If more shapes need to be calculated using the same matrix $B^\T W$ and only different right hand sides (as is often the case, if shapes for more than one operator are computed), it can be done efficiently by storing the decomposition of $B^\T W$.
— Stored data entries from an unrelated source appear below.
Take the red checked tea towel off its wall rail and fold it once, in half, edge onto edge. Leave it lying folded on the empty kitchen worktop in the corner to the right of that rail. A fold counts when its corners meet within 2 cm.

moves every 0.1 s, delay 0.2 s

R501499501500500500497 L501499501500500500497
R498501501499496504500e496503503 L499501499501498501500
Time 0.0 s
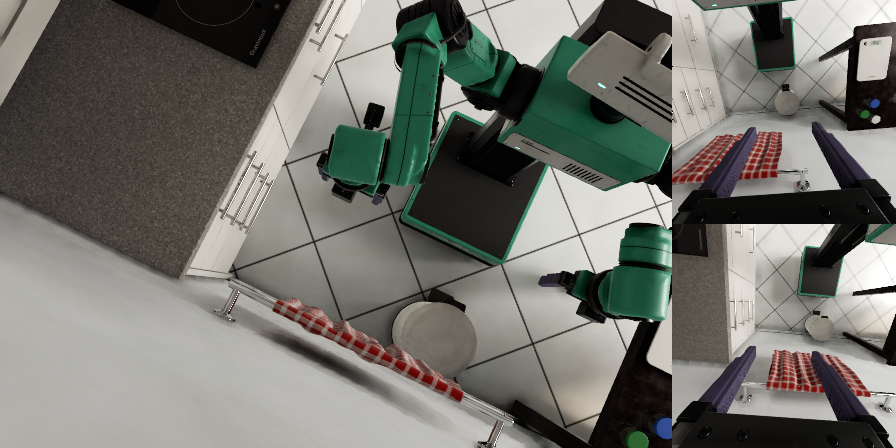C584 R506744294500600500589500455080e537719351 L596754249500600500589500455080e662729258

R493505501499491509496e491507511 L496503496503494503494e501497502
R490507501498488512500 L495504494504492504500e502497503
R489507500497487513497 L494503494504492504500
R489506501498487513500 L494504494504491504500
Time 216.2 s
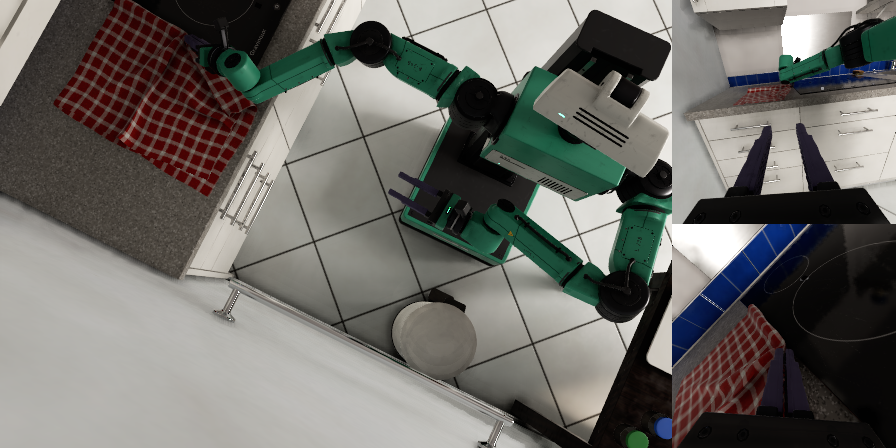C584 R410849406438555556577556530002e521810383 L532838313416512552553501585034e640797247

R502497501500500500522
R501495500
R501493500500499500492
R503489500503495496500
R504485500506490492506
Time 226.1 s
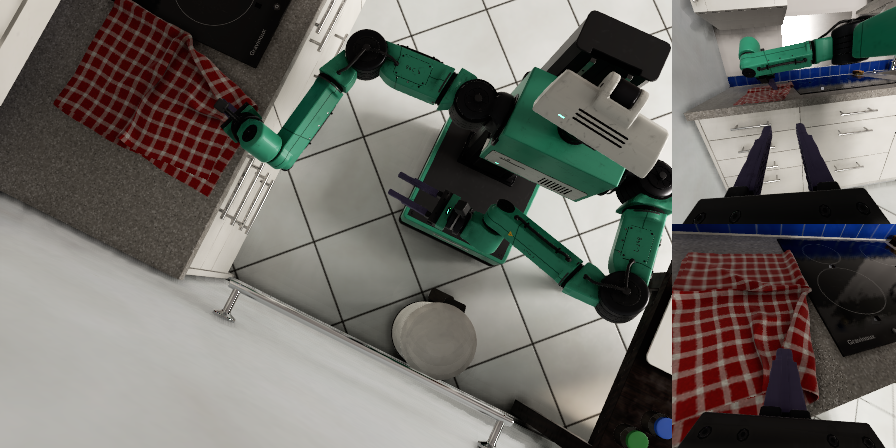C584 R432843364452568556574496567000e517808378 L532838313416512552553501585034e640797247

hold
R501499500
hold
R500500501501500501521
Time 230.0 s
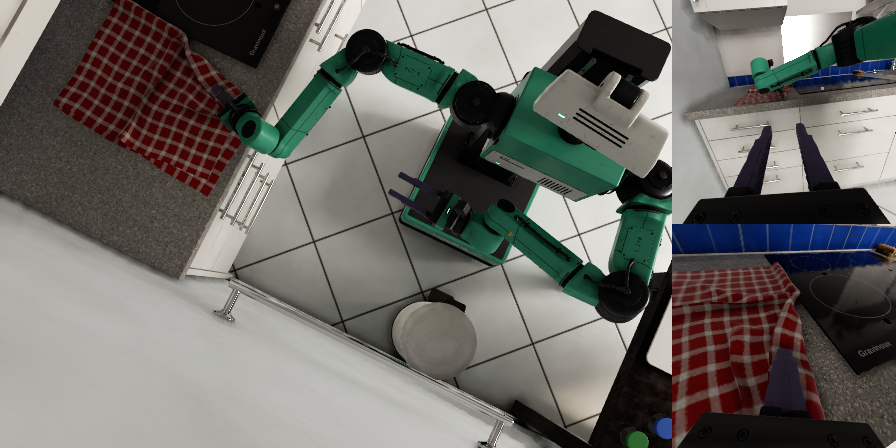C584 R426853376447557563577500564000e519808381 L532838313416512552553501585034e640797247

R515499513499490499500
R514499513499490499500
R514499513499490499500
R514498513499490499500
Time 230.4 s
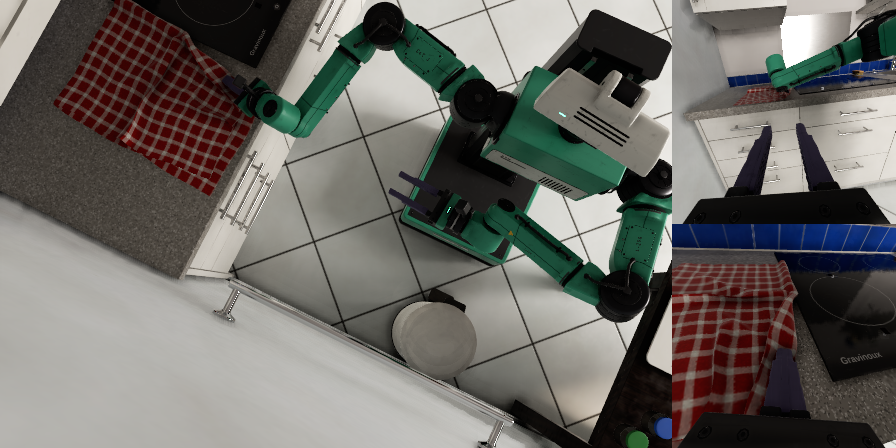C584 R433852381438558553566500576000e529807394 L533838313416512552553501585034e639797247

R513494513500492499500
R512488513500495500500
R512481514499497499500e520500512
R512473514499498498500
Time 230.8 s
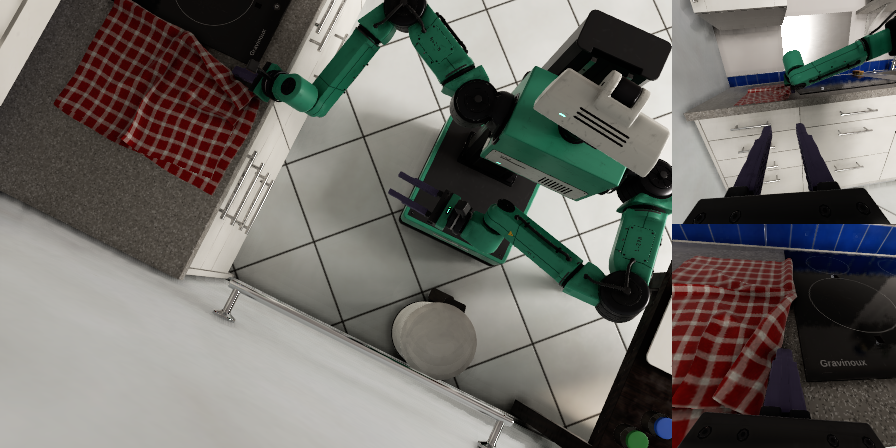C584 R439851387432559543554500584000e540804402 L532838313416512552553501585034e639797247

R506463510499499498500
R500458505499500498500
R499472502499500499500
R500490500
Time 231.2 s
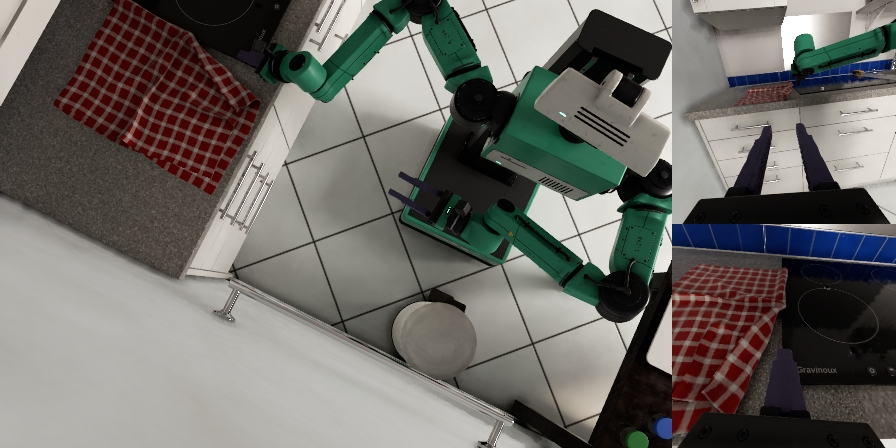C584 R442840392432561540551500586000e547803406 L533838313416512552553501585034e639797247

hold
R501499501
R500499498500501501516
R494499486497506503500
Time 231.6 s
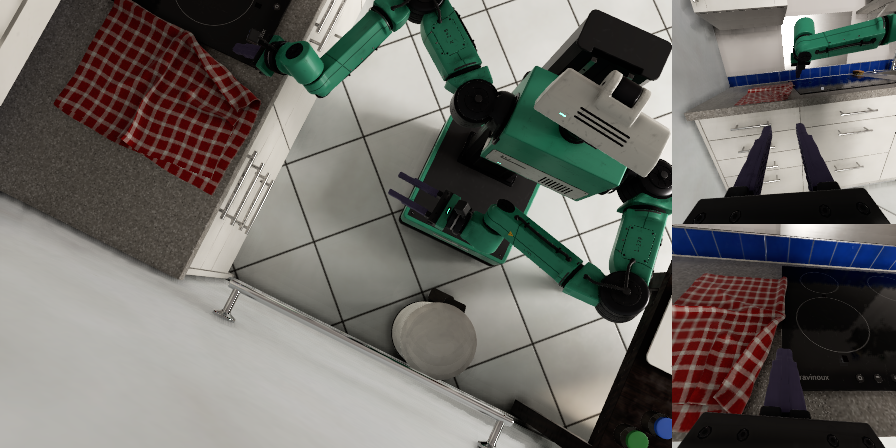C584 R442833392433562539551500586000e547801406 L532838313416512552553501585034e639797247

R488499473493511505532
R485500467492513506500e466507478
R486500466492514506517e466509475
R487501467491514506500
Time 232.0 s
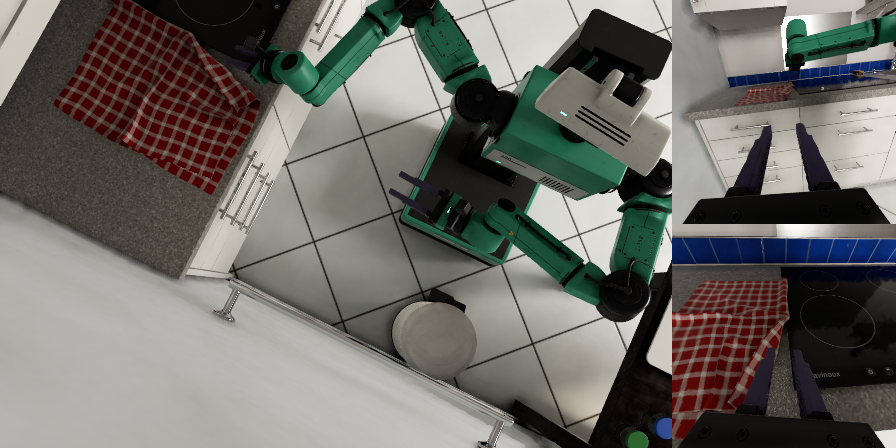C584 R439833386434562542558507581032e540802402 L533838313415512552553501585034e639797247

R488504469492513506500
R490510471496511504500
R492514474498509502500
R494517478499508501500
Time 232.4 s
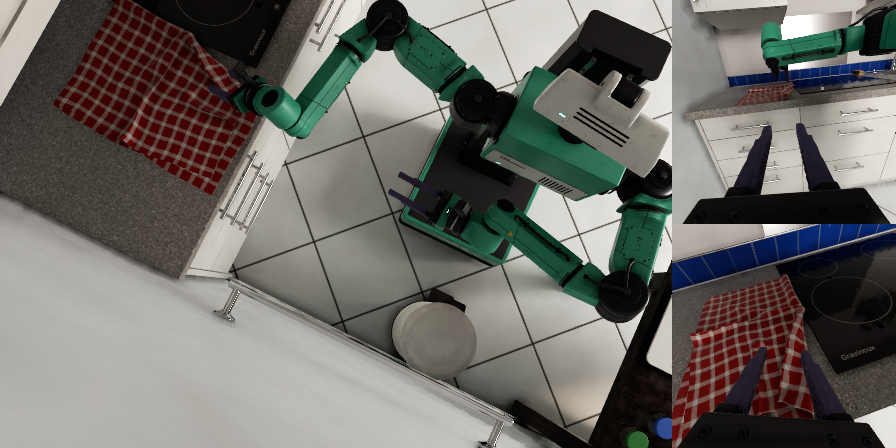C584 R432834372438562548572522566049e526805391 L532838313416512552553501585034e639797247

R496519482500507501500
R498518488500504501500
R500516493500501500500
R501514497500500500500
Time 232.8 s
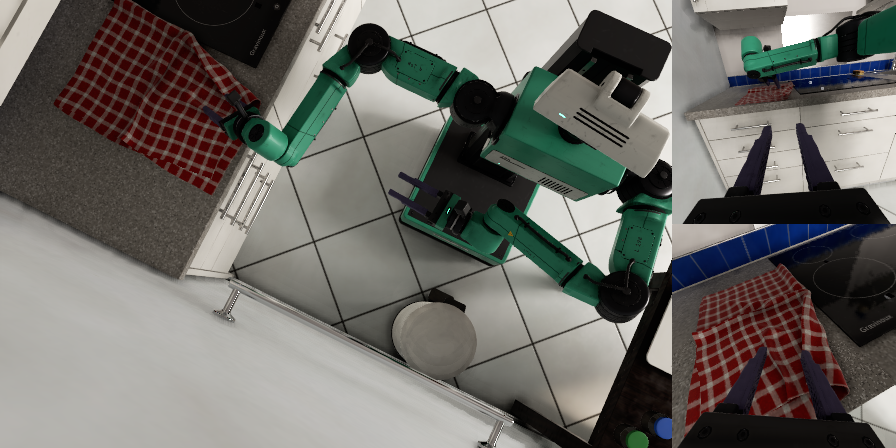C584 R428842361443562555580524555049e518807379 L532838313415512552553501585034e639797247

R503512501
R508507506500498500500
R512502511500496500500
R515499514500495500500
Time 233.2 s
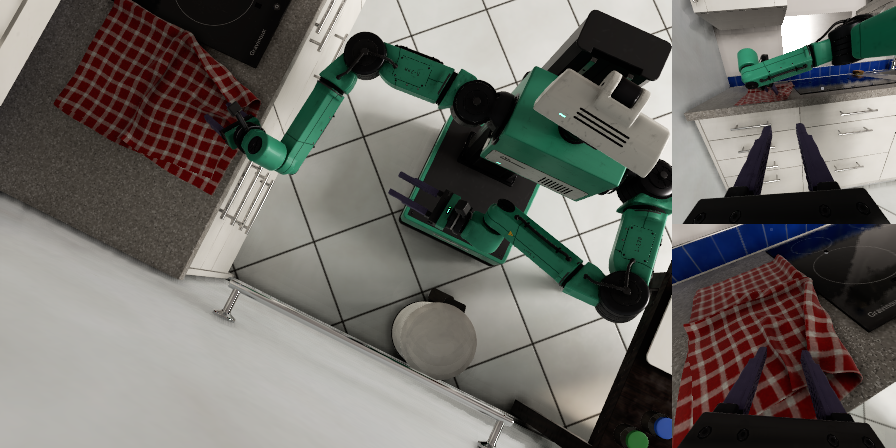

Linearity and reduction to only computing the shapes of the operator space basis

Observe that the expression for the shape functions \[ \b{\chi}_{\mathcal{L}}(\vec{p}) = (\mathcal{L}\b{b})(\vec{p})^\T (WB)^+W \] is linear in $\mathcal{L}$. This follows from the fact that if $\mathcal{L} = \mathcal{L}_1 + \mathcal{L}_2$, the vector of derivative values $(\mathcal{L}\b{b})(\vec{p}) = ((\mathcal{L}_1 + \mathcal{L}_2)\b{b})(\vec{p}) = (\mathcal{L}_1\b{b} + \mathcal{L}_2\b{b})(\vec{p}) = (\mathcal{L}_1\b{b})(\vec p) + (\mathcal{L}_2\b{b})(\vec p)$ and consequently $$\b{\chi}_{\mathcal{L}}(\vec{p}) = \b{\chi}_{\mathcal{L}_1}(\vec{p}) + \b{\chi}_{\mathcal{L}_2}(\vec{p}).$$

Say that your equation constitutes of operators up to a certain $k$-th order. Then it is sufficient to compute only shape functions for the basis of that operator space, namely \[ \{\b{\chi}_{\frac{\partial}{\partial x^\alpha}, p}, 1 \leq |\alpha| \leq k \}, \text{ where } \frac{\partial}{\partial x^\alpha} = \frac{\partial^{|\alpha|}}{\partial x_1^{\alpha_1}\cdots \partial x_d^{\alpha_d}} \text{ and } |\alpha| = \sum_{i=1}^d \alpha_i. \] Having the shape functions $\b{\chi}_{\frac{\partial}{\partial x^\alpha}, p}$ available, we write $\mathcal{L}$ in the above basis in point $p$, $\mathcal{L} = \displaystyle \sum_{1 \leq |\alpha| \leq k} a_\alpha(p) \frac{\partial}{\partial x^\alpha}$ and evaluate it's shape function as \[ \b{\chi}_{\mathcal{L}, \vec{p}} = \sum_{1 \leq |\alpha| \leq k} a_\alpha(p) \b{\chi}_{\frac{\partial}{\partial x^\alpha}, p}. \] This saves us space and gives certain elegance to the implementation.